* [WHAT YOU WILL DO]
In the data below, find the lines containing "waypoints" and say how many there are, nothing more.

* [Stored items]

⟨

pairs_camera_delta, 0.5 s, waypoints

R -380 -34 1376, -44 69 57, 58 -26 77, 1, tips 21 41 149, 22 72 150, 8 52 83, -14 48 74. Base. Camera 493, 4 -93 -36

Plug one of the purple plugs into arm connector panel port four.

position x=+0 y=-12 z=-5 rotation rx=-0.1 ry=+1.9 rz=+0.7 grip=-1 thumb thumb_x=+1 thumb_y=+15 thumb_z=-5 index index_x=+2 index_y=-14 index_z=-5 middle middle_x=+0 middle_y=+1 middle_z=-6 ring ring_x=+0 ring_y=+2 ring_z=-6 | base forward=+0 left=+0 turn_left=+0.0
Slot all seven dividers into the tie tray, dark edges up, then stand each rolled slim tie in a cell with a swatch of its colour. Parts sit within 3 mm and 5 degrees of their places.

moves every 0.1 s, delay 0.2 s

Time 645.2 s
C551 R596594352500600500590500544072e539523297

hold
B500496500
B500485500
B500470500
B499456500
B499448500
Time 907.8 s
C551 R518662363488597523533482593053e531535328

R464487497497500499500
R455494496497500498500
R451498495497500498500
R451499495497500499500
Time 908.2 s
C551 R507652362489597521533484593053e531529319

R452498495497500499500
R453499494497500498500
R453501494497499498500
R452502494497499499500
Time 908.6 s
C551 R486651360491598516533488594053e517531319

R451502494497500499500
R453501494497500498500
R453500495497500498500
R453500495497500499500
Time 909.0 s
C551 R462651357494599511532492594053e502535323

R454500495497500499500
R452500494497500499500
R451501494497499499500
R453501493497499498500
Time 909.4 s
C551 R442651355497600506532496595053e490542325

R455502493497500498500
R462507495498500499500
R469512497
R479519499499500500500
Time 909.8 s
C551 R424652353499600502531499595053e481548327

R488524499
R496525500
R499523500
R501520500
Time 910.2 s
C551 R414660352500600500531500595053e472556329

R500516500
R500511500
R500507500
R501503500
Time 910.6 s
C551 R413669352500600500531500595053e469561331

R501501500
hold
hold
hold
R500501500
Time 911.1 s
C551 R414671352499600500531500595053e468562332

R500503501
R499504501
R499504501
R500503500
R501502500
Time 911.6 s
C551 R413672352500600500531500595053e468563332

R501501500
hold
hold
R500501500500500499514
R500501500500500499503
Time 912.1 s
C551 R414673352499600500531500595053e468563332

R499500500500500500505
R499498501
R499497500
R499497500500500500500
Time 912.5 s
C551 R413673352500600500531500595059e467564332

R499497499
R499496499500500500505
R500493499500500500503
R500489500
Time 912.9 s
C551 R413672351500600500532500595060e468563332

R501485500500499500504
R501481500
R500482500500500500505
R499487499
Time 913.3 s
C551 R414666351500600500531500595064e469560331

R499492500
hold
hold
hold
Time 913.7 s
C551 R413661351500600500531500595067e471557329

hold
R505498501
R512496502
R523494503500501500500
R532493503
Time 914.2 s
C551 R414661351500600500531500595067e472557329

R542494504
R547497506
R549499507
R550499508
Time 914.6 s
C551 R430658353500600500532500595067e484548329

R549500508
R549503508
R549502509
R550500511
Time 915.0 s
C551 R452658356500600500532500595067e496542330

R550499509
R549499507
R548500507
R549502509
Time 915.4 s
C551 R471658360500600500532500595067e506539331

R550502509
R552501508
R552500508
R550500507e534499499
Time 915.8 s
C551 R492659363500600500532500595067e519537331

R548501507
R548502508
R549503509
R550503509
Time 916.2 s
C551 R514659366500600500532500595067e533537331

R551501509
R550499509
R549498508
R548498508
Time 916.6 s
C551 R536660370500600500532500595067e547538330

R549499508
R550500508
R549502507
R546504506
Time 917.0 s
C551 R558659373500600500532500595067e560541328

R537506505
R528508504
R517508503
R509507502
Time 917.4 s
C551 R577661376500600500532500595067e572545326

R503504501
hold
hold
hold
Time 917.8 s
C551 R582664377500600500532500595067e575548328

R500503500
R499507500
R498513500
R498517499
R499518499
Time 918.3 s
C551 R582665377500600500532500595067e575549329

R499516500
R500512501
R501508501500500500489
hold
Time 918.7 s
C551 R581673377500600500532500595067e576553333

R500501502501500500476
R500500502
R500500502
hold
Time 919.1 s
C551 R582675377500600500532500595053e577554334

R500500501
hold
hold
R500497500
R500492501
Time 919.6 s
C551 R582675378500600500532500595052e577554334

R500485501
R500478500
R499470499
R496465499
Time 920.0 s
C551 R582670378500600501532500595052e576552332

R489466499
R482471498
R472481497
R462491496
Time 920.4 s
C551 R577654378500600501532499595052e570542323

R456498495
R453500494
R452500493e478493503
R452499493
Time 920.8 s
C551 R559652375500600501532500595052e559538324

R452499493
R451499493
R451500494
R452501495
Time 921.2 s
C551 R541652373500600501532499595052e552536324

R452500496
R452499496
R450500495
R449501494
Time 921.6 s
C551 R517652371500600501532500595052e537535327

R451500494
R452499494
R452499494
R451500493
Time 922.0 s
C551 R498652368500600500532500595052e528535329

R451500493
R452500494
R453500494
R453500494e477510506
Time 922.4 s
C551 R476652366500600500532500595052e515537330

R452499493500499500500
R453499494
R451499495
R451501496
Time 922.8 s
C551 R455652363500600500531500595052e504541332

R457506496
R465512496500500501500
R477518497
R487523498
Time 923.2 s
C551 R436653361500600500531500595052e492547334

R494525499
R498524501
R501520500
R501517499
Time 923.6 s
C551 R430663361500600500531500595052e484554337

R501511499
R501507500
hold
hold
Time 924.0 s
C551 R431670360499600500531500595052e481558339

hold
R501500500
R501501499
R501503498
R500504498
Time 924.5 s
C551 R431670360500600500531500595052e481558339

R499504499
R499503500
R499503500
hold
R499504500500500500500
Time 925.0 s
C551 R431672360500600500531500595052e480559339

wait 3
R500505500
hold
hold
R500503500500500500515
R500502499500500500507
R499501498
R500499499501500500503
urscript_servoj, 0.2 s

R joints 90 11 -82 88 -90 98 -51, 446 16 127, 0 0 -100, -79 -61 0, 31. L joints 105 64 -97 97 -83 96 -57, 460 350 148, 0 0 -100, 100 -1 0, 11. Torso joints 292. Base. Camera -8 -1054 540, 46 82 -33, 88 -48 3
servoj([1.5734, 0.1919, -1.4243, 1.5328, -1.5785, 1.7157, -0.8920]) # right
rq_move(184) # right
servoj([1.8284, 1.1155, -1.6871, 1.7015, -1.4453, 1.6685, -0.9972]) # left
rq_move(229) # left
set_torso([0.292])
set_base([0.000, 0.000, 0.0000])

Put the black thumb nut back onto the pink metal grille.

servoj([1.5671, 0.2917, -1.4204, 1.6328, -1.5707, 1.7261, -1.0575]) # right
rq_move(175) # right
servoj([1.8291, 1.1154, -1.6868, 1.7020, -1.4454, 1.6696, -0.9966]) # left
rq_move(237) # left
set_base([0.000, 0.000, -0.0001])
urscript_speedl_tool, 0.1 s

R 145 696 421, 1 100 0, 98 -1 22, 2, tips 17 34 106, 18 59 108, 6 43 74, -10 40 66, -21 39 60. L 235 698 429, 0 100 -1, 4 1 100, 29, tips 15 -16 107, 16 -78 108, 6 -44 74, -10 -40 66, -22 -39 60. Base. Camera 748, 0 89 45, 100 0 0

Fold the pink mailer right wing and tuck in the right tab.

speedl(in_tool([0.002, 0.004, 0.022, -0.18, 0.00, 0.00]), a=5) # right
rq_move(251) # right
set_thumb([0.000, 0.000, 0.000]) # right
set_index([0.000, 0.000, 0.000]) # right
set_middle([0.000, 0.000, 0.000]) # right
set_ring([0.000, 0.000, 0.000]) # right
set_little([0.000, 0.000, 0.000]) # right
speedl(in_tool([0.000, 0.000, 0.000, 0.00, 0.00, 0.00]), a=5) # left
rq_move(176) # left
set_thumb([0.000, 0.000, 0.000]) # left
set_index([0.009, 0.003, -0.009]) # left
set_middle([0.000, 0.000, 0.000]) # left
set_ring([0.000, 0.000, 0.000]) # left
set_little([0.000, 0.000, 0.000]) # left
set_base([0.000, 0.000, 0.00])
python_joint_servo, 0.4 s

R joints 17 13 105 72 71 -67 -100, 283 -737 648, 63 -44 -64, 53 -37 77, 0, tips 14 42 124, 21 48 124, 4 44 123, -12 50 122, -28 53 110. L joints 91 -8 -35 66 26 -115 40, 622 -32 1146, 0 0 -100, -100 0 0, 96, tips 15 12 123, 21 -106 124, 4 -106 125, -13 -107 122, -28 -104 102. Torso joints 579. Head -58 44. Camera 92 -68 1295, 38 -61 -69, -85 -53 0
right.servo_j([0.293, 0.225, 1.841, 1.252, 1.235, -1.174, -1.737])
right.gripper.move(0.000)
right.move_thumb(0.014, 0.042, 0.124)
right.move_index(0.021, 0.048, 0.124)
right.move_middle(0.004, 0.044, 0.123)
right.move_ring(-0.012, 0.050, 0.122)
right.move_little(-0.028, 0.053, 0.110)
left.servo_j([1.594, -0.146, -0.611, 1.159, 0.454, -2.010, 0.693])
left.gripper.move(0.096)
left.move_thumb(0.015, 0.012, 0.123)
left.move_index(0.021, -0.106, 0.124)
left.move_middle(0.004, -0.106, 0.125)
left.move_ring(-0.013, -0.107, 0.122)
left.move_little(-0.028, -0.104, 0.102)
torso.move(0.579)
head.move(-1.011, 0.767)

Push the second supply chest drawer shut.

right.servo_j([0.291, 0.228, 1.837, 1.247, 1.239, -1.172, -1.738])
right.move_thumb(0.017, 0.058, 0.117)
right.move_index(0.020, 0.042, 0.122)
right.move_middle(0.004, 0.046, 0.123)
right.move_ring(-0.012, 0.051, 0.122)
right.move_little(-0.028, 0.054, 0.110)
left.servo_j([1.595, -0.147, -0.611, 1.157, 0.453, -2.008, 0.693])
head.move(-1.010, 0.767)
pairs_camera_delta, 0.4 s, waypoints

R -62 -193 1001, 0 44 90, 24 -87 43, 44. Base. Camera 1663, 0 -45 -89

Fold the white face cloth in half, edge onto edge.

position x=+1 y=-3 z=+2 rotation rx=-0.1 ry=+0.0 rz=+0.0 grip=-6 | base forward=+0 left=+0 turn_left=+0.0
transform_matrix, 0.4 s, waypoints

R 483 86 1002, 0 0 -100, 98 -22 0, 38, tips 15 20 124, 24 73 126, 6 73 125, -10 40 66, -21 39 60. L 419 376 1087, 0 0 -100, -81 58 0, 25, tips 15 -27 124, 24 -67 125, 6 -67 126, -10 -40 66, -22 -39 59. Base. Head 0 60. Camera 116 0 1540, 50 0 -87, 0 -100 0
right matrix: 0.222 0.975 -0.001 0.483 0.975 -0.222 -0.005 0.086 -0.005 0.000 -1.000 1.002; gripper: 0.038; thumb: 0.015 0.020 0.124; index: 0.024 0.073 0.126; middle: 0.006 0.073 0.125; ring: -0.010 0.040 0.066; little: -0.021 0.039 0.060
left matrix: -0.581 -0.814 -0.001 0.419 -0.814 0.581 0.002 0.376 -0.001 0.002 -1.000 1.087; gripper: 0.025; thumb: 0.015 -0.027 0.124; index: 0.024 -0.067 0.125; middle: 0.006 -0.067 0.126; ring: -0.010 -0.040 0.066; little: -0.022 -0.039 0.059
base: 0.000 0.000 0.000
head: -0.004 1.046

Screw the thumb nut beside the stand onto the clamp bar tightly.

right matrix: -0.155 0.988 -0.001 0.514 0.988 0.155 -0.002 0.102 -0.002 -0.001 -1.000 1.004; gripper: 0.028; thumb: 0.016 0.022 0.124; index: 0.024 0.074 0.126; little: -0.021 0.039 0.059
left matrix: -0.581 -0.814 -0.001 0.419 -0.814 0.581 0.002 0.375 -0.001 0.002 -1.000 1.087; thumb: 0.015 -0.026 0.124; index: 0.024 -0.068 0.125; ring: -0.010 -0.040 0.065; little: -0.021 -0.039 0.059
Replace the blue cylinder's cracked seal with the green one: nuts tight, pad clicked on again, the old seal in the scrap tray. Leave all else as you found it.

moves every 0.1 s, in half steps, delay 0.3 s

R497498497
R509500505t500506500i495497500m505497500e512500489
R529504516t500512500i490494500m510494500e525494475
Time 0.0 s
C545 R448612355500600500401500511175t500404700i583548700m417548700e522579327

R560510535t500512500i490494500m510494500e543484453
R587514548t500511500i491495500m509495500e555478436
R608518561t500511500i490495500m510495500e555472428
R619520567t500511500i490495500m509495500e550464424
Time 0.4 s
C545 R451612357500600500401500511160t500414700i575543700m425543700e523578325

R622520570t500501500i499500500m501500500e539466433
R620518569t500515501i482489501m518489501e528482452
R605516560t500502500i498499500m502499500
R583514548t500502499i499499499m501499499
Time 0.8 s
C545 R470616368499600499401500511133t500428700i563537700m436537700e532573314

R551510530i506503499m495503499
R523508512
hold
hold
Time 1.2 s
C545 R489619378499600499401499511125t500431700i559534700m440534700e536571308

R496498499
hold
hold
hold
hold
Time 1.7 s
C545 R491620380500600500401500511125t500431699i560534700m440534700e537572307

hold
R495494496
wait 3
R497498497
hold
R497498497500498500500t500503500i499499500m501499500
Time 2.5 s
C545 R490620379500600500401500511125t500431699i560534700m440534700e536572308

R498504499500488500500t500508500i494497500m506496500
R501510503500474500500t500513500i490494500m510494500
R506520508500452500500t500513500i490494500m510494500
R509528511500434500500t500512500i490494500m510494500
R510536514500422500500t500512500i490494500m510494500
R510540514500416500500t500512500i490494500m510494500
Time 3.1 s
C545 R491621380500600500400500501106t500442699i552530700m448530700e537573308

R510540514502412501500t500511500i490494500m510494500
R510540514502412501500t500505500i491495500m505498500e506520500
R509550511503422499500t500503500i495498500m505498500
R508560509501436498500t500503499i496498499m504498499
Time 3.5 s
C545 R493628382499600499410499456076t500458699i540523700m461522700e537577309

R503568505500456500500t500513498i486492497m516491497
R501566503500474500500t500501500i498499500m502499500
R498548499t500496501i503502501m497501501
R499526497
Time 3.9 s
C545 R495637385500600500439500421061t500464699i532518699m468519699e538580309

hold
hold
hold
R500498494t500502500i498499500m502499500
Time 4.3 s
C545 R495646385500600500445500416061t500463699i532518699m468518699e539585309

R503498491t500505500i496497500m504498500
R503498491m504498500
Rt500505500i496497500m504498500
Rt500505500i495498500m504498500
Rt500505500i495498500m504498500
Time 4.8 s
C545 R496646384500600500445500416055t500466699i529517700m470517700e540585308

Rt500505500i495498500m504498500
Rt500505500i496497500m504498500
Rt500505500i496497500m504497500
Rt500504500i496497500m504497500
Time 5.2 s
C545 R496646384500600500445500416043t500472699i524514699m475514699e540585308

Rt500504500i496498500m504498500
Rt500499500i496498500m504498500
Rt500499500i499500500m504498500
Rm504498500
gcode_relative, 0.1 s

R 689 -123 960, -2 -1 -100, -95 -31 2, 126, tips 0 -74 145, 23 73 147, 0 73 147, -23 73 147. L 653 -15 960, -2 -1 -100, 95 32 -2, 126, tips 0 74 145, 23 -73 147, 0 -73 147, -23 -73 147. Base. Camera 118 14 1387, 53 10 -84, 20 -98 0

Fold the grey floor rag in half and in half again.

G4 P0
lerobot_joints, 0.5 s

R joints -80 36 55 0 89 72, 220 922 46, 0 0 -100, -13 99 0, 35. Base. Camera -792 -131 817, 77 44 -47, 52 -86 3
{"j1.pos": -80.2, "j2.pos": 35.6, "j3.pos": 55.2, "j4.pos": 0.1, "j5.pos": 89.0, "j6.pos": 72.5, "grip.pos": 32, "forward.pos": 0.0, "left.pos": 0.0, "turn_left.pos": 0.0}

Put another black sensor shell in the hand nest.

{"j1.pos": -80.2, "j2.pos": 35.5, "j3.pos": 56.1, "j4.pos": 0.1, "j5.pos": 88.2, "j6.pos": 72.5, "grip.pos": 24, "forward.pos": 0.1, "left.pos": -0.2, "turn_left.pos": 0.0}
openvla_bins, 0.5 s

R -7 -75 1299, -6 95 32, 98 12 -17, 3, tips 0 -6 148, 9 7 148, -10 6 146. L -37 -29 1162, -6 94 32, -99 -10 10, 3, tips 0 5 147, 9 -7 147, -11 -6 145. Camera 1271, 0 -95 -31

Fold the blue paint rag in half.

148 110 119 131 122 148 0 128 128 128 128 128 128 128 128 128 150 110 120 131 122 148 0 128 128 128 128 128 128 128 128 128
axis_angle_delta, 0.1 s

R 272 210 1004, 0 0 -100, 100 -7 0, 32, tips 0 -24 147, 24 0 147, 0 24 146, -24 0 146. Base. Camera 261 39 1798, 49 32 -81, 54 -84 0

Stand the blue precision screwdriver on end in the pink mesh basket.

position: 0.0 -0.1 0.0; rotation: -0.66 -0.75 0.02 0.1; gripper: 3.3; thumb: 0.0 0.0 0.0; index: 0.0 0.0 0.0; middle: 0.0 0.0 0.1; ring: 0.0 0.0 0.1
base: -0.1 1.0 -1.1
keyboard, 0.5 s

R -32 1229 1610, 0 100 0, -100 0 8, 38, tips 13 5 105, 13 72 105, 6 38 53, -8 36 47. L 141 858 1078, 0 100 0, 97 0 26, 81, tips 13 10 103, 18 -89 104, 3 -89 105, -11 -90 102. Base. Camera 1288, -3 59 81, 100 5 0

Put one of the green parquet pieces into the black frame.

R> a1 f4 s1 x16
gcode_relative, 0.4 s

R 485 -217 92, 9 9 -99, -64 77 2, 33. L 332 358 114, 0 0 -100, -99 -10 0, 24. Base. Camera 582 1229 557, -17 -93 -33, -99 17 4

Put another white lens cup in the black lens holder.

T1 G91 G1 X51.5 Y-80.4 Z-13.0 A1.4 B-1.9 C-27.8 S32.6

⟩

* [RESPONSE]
3